When I go to Jameelah’s I always cross the playground. The playground’s pretty big and right in the middle of it is a huge sandbox. Somebody drew an invisible line through the middle of the playground and the German and Russian kids never go on the slide and the Arab and Bosnian kids never go on the swings. Back when Jameelah and I roller skated around the playground there wasn’t yet an invisible line.
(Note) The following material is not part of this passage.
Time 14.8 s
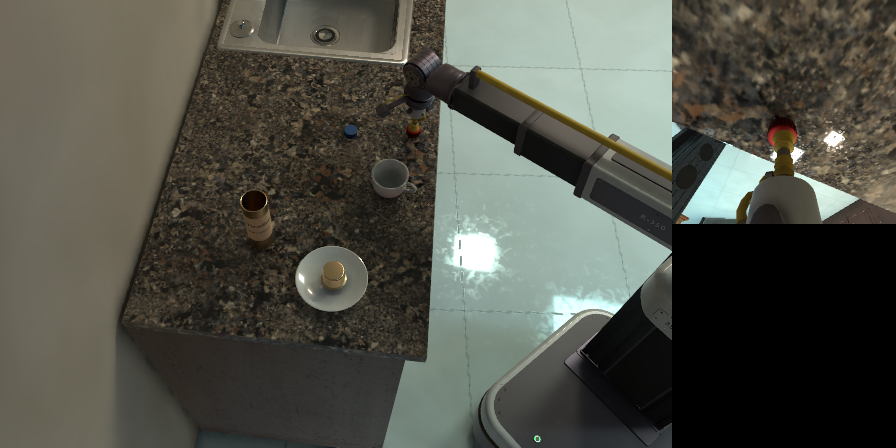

Amir lives in the same building as Jameelah, right behind the playground, down the path and out to the side of the building that faces the street. In front of the door to the building I see Dragan standing around. He’s smoking. Well, actually, smoking doesn’t really describe it. He’s sucking on his cigarette like he’s trying to hurt it, and every now and then he spits violently on the pavement with a loud splat. A dark pool of spit has formed at his feet. The name Dragan says it all. It sounds evil, like dragon or Dracula. I mean, there’s a lot of Serbs named Dragan but maybe Tarik is right, maybe all Serbs are evil, I have no idea, but this one is for sure. I slink toward the door to the building, trying not to draw attention. I push the doorbell for Amir’s apartment.

You, says Dragan but I don’t acknowledge him, man, why doesn’t the stupid door buzz open.

Turn around when I’m talking to you, girl.

What is it, I say.

Dragan flicks the butt of his finished cigarette into the pool of spit and it sizzles as it sinks in and he smiles and spits again. I feel sick. And Jasna is in love with this guy, disgusting.

Are you going up to Amir and Tarik’s place, he asks.

I nod.

Tell Jasna that I’ll wait down here for her no matter how long it takes, I’ll wait for her.

How romantic, I think as the door finally buzzes open.

The door to Amir’s apartment is open and inside it smells like coffee and dirty nappies, just like it always does.

Hello, I call wondering whether I should take off my shoes. In the entry hall is a folding drying rack hung with men’s underwear that must be Tarik’s.

Hello, I say again then I walk into the living room and find Tarik and his mother sitting there. She never says guten Tag, she just nods and smiles. Maybe because she can’t speak a word of German, seriously not a single word. Jameelah says you can’t even borrow an onion or an egg from her because she doesn’t know the words onion and egg.